Кесирт проснулась. Села. Румянец играл на ее щеках, черные глаза светились, пышные волосы разлетелись по плечам. Она огляделась. Цанка спал на боку у костра, старый конь вопросительно смотрел на нее, мотал недовольно головой. Сверток с едой, весь издырявленный, потрепанный, светился недалеко в кустах.
Она сошла с телеги, долго смотрела в бледное лицо Цанка, слушала его ровное дыхание, сквозь чуть раскрытый рот. Потом бережно накрыла его своим полушубком и пошла к реке.
У воды заметила на своем платке иссохшие, размазанные, бледные следы ночного деяния молодого мужчины. Долго, нагнув голову, смотрела, потом поднесла платок к лицу, жадно вдыхала этот позабытый, желанный запах.
Позже залезла обеими ногами в холодную воду, тщательно счищала платье, долго мылась, выйдя на берег заплетала косу, стала молиться, потом села на большой валун, подперев ладонями голову, печально глядела в речку.
Торопясь, перепрыгивая через камни, неслась прозрачная вода из горных теснин в привольную равнину. Тонкие рыбешки неслись наперегонки друг с другом вверх, против течения к истокам реки, к Дуц-Хоте, к мельнице, к Хазе.
„Нана, дорогая нана, — думала Кесирт, — единственно родное существо, как мне жить одной?… Нана, родная нана! Я хочу домой… Какой дом? Чужая мельница — мой дом… Что мне делать?… Как мне жить?… Как я несчастна!“
Вспоминая своего покойного мужа, горько заплакала и впервые в жизни осознала, что юность и молодость позади, что позади все счастливое, беззаботное, родное. Что все кончено, впереди серая, как у матери, жизнь женщины-одиночки…

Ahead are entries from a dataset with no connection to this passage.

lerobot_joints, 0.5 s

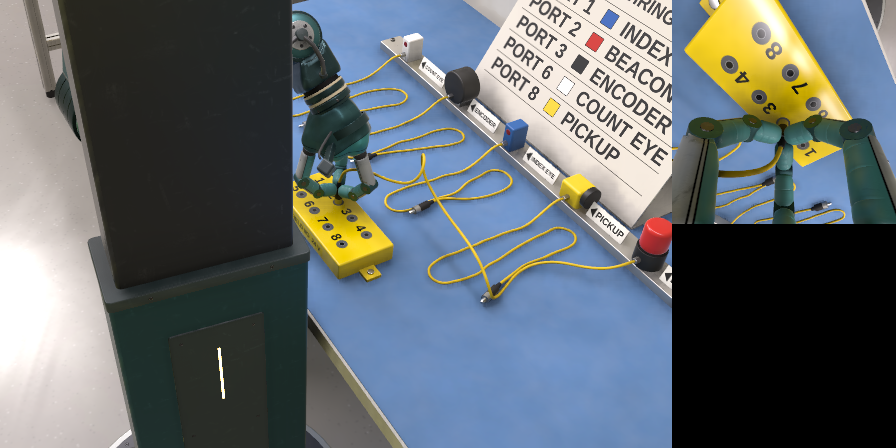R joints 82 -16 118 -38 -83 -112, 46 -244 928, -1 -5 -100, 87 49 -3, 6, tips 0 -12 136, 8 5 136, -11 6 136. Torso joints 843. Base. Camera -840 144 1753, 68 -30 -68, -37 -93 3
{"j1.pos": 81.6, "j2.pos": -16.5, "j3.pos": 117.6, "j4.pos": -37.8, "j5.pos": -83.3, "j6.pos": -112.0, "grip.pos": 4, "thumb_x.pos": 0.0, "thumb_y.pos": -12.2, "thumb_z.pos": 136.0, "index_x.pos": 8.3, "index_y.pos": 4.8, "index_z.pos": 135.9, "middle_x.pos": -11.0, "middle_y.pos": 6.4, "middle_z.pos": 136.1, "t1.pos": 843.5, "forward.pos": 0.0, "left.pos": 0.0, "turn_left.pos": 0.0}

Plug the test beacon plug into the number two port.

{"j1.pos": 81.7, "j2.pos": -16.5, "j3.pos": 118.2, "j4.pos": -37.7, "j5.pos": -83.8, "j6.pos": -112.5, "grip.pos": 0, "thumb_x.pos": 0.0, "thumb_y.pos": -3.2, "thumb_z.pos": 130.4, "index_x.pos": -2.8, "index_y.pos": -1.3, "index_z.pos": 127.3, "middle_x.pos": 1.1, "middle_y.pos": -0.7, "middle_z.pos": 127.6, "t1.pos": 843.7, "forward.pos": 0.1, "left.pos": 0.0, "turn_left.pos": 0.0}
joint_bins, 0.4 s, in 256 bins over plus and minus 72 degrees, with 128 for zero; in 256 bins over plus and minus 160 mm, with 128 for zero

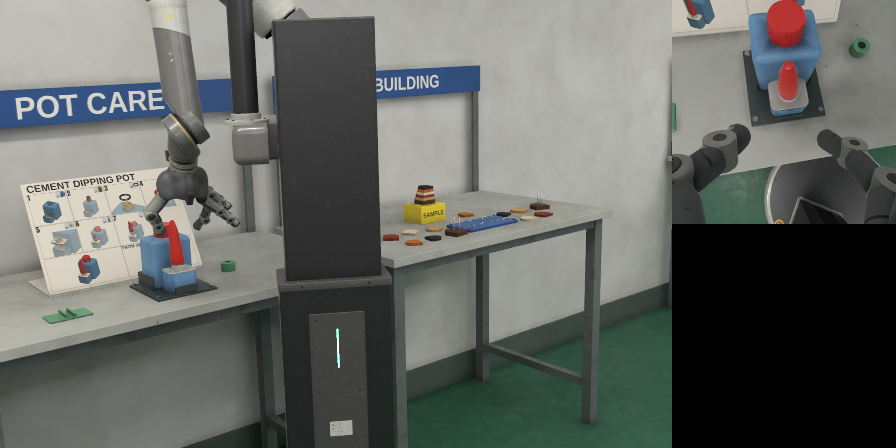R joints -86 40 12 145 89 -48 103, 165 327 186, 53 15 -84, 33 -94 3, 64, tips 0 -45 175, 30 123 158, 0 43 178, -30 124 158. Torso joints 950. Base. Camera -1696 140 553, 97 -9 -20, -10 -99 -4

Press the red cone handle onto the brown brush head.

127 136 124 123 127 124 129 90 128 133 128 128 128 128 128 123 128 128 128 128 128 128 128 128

К полдню, преодолев многочисленные горные подъемы и спуски, доехали до Махкеты, за селом Цанка хотел сделать привал, дать отдохнуть коню, однако Кесирт сказала, что пойдет дальше пешком одна, побыстрее хочет увидеть мать.

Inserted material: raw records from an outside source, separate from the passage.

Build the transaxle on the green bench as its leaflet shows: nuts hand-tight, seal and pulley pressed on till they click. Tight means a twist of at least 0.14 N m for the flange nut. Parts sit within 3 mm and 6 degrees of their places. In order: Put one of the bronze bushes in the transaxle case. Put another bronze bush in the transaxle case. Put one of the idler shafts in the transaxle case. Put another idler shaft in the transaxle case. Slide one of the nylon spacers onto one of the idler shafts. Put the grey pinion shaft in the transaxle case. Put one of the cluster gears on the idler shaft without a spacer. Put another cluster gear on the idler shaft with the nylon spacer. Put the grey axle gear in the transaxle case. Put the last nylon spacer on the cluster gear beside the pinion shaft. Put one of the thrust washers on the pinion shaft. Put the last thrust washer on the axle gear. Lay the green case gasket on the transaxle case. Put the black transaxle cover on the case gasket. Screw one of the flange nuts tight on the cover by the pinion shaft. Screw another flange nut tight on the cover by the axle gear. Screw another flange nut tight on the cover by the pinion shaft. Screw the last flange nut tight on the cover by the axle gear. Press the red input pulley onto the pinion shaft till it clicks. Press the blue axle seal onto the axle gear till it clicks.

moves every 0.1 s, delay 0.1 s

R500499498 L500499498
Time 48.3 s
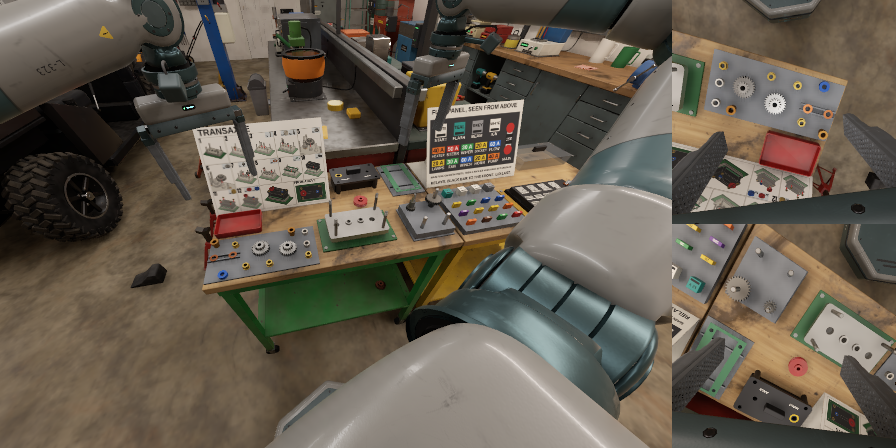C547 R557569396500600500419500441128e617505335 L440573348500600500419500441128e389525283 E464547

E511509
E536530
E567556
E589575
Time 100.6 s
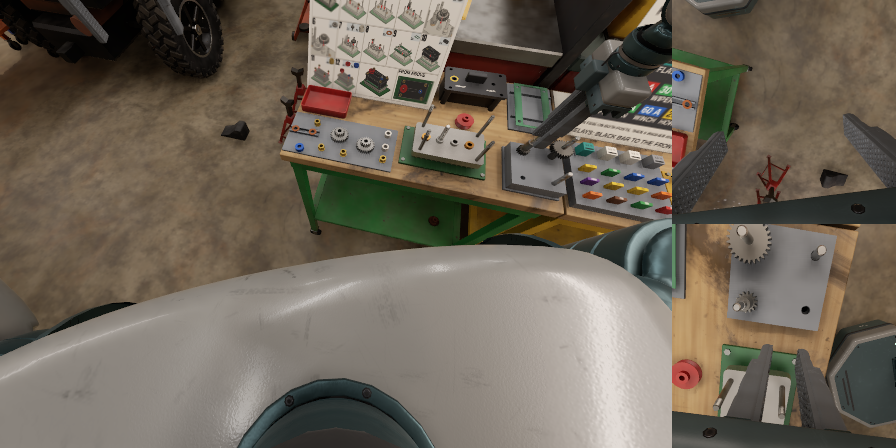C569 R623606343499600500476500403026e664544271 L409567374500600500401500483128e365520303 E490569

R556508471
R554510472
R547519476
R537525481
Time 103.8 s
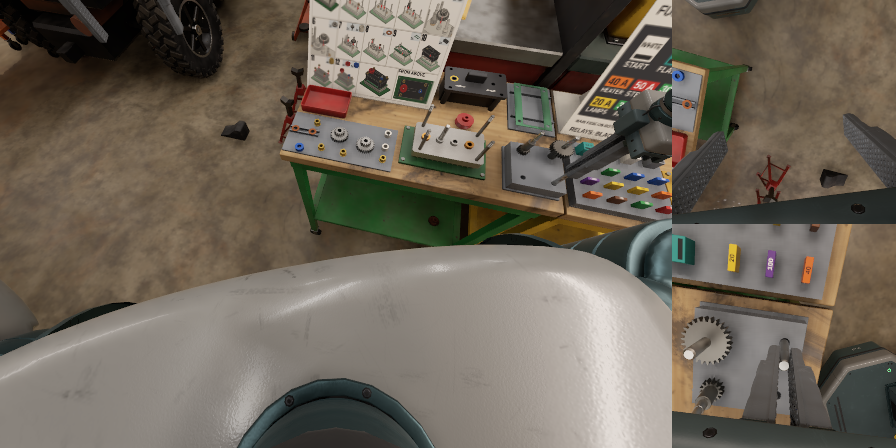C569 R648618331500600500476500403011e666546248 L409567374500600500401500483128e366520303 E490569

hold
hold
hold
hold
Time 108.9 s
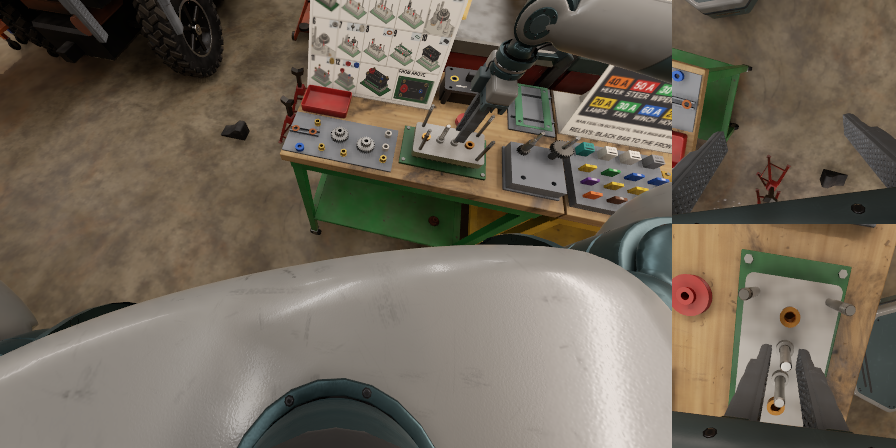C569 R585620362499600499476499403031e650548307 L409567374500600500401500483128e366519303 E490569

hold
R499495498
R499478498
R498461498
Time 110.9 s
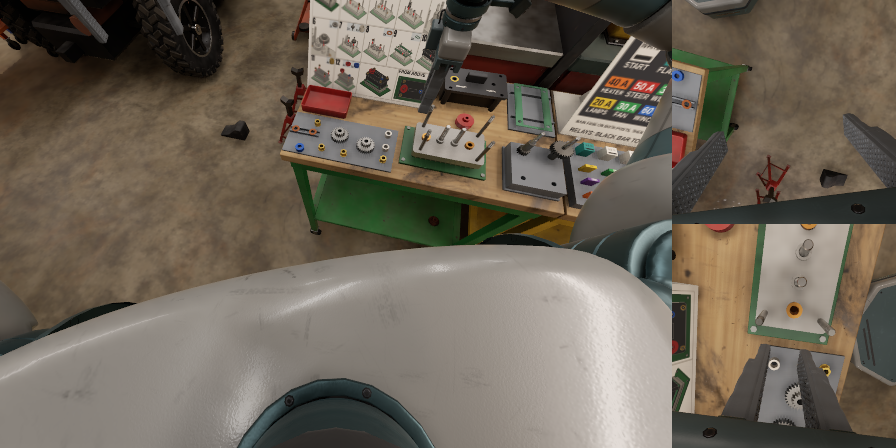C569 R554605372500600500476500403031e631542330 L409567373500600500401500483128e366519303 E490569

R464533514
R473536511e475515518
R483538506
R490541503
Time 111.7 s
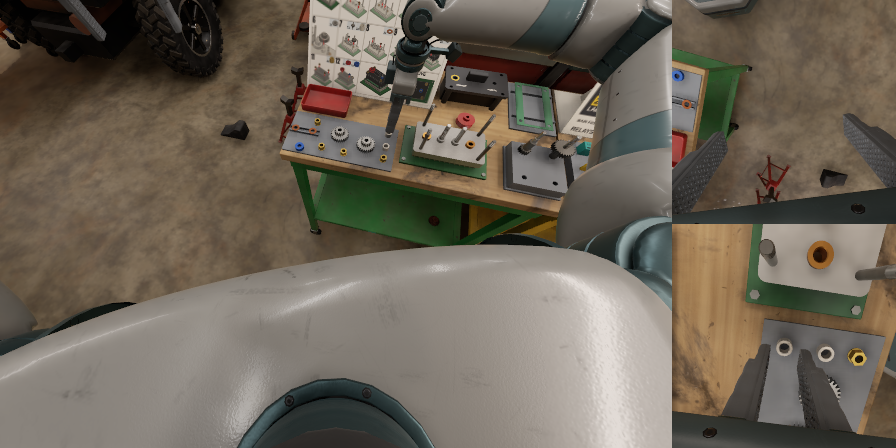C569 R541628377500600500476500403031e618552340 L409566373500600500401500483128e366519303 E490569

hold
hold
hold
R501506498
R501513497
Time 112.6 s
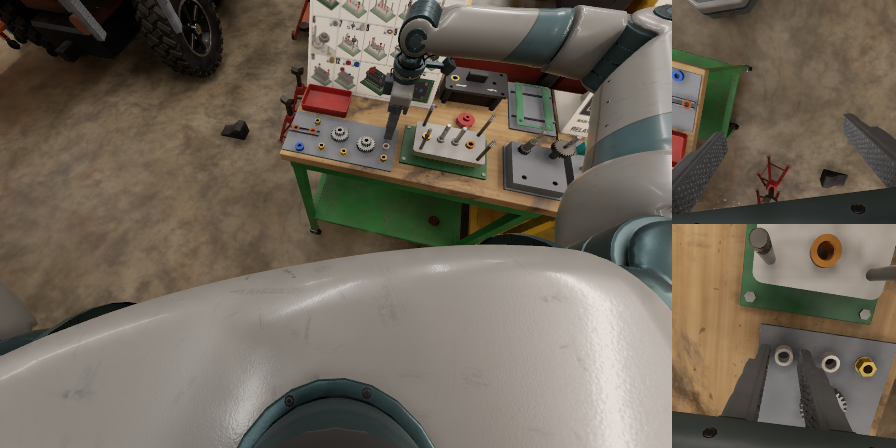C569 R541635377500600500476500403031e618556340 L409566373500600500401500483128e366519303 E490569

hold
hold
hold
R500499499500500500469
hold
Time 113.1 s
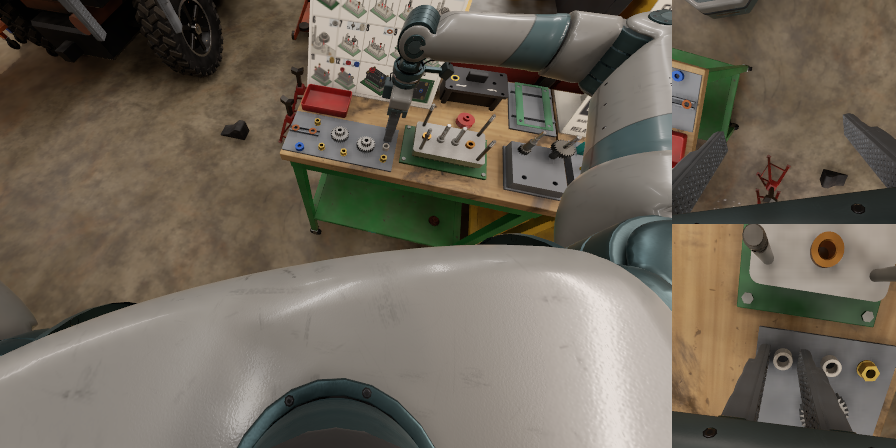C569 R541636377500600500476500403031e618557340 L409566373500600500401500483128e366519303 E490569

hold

Поехали дальше, на подъемах Цанка спрыгивал с телеги, шел рядом, искоса поглядывая на Кесирт. Всю дорогу в основном молчали. На все усилие Цанка что-то сказать Кесирт отвечал молчанием, думая о чем-то своем, печальном.

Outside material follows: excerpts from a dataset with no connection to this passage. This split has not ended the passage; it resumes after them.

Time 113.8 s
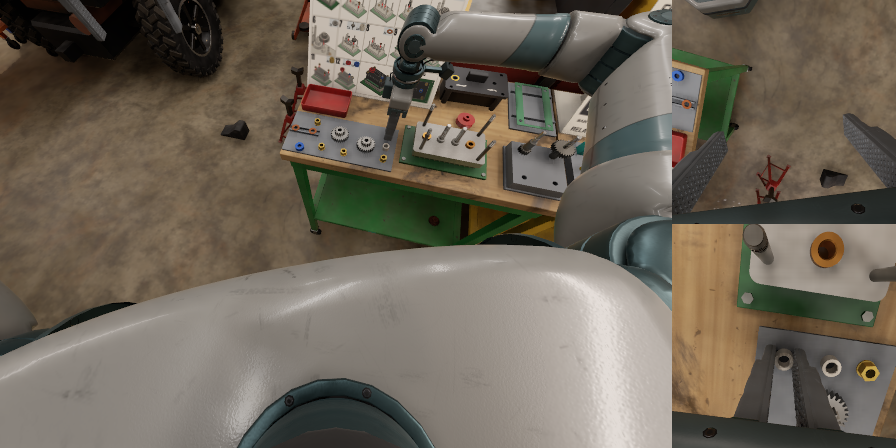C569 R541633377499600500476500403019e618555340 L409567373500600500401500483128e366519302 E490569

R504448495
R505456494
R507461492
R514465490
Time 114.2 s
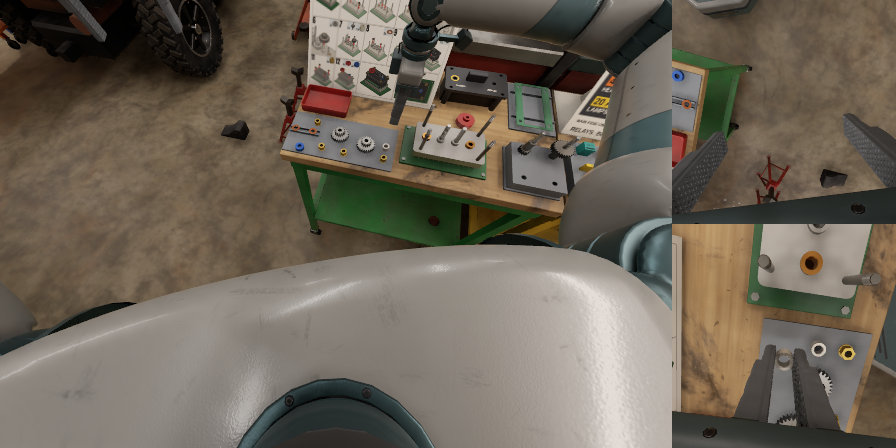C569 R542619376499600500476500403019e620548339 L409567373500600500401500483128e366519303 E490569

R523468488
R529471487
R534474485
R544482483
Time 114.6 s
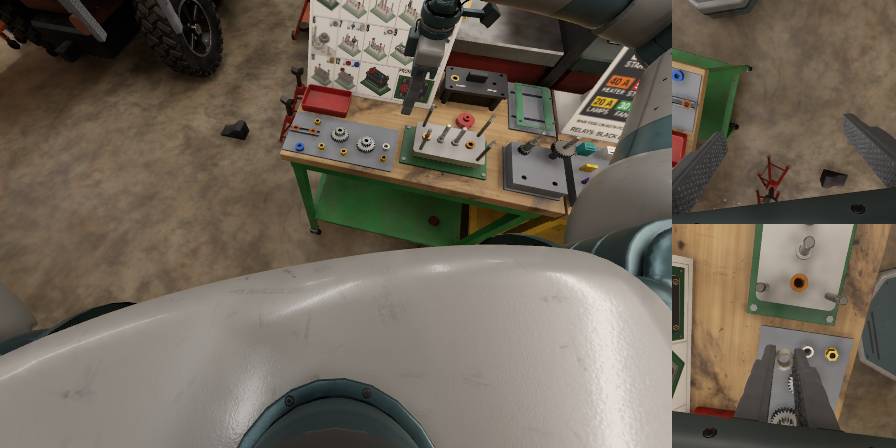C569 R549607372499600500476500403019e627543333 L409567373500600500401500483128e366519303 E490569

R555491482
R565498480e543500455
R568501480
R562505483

Горный лес благоухал молодостью зелени. Цвели дикие груши, яблони, вишни, наполняя воздух пьянящим ароматом. Крупными желто-белыми побегами украсились редкие, небольшие деревья айвы. Вдоль дороги яркими красками манила взгляд сочная трава.
— А знаешь, Кесирт, — неожиданно с азартом заговорил Цанка, — скоро я стану богатым, точнее не я, а мы с тобой. Да и не только мы, но все наши родственники… Вот увидишь.
Кесирт по-прежнему молчала.
— Не веришь, — не унимался юноша. — Я знаю, где хранится золотой баран. Огромный, в натуральную величину, из чистого золота. Я долго думал, ходил там и точно знаю, где клад.
Цанка еще говорил, а Кесирт залилась смехом, смеялась заразительно, как обычно от души, обнажая все открытое красивое лицо.
— Что ты смеешься, не веришь? — возмутился Цанка.
— Это ты о баране Чаха? — сквозь смех говорила Кесирт, слезы выступили на ее глазах.
— Да. Ты слышала об этом?
— Слышала эту сказку, а насчет призрачного богатства всех родственников расскажу быль. Случилось это в Шалях, во времена царя. Тогда все помешались на нефти. За наделы земли, где обнаружилась эта черная жидкость, иностранцы, да и наши чеченцы давали бешеные деньги. Так вот, одна многодетная семья Бушуевых наполнила свой туалет и решила вырыть новый (я их знала, они жили недалеко от нас). Человек семь-восемь взрослых парней было у них в семье, и они без труда за день вырыли яму. А славились они в округе своей богатырской силой, тупоголовостью и жадностью. Вот и решил сосед подшутить над ними. Вылил он ночью в яму немного нефти. На утро увидели это Бушуевы, стали копать еще дальше. Снова ночью сосед налил в глубокую яму нефть. Тогда на следующий день Бушуевы перестали рыть, а стали сооружать над ямой основательное строение — для сокрытия богатства от чужих глаз. Построили дом лучше своего. И тогда вышел их старший сын вечером на майдан и неожиданно расщедрился: „Скоро не только мы, наши родственники и друзья станут богатыми, но даже друзья наших друзей будут купаться в роскоши“.